Na Ásia, os mercados fecharam de forma mista. As ações do setor de tecnologia registraram alta na China continental, impulsionadas pelo compromisso da Comissão Reguladora de Valores Mobiliárias de apoiar a inovação, especialmente em inteligência artificial (IA). O presidente da comissão, Wu Qing, afirmou que "uma nova onda de revolução tecnológica, liderada pela inteligência artificial, está sendo integrada à produção e à vida cotidiana em um ritmo sem precedentes".

Movimentações Corporativas e Comodities: Destaques do Dia

Em termos de movimentações corporativas, o Conselho Administrativo de Defesa Econômica (Cade) aprovou a aquisição do controle da Brava Energia (BRAV3) pela Ecopetrol, um dia após a oferta pública de aquisição (OPA) ter sido temporariamente suspensa. Outro ponto relevante é a situação da Oi (OIBR3;OIBR4), que não recebeu propostas por sua unidade de negócios B2B em leilão judicial. A Justiça determinou que a companhia e os demais envolvidos se manifestem até 22 de junho sobre os próximos passos da alienação, um desenvolvimento crítico para a recuperação judicial da operadora.

No setor de tecnologia global, o presidente dos EUA, Donald Trump, anunciou que a Apple fará uma parceria com a Intel para projetar e fabricar chips nos Estados Unidos. Essa colaboração estratégica visa diversificar a base de fabricação da Apple, reduzindo sua dependência da TSMC e fortalecendo a produção doméstica de semicondutores. As ações da Intel reagiram positivamente, subindo cerca de 6,5% nas negociações pré-mercado.

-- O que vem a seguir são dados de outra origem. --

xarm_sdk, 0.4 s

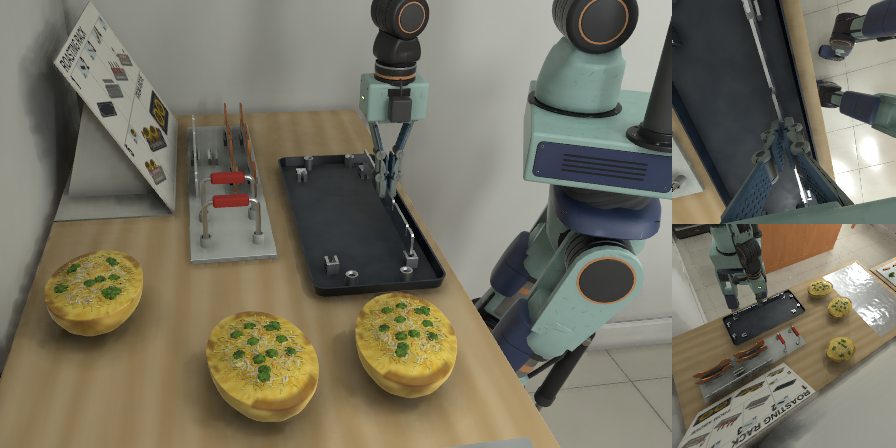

No mercado de comodities, além do recuo do petróleo, o minério de ferro negociado na bolsa de Dalian, na China, fechou em baixa de 1,13%, cotado a 747,00 iuanes (US$ 110,54). A queda é atribuída à fraca demanda chinesa, juntamente com a redução dos preços da energia e das taxas de frete, que eliminam o suporte de custo para o ingrediente siderúrgico.

Contexto

Os mercados financeiros operam em um cenário de convergência de forças macroeconômicas e geopolíticas. A cautela dos bancos centrais globais, evidenciada pela sinalização de juros altos nos EUA e pelo fim do ciclo de cortes no Brasil, aliada às tensões no Oriente Médio e na Europa, cria um ambiente de elevada incerteza para investidores e decisores. A reabertura do Estreito de Ormuz oferece um alívio temporário nos preços do petróleo, mas a volatilidade persiste diante das declarações de lideranças e dos conflitos em curso, moldando as expectativas para a economia global e brasileira.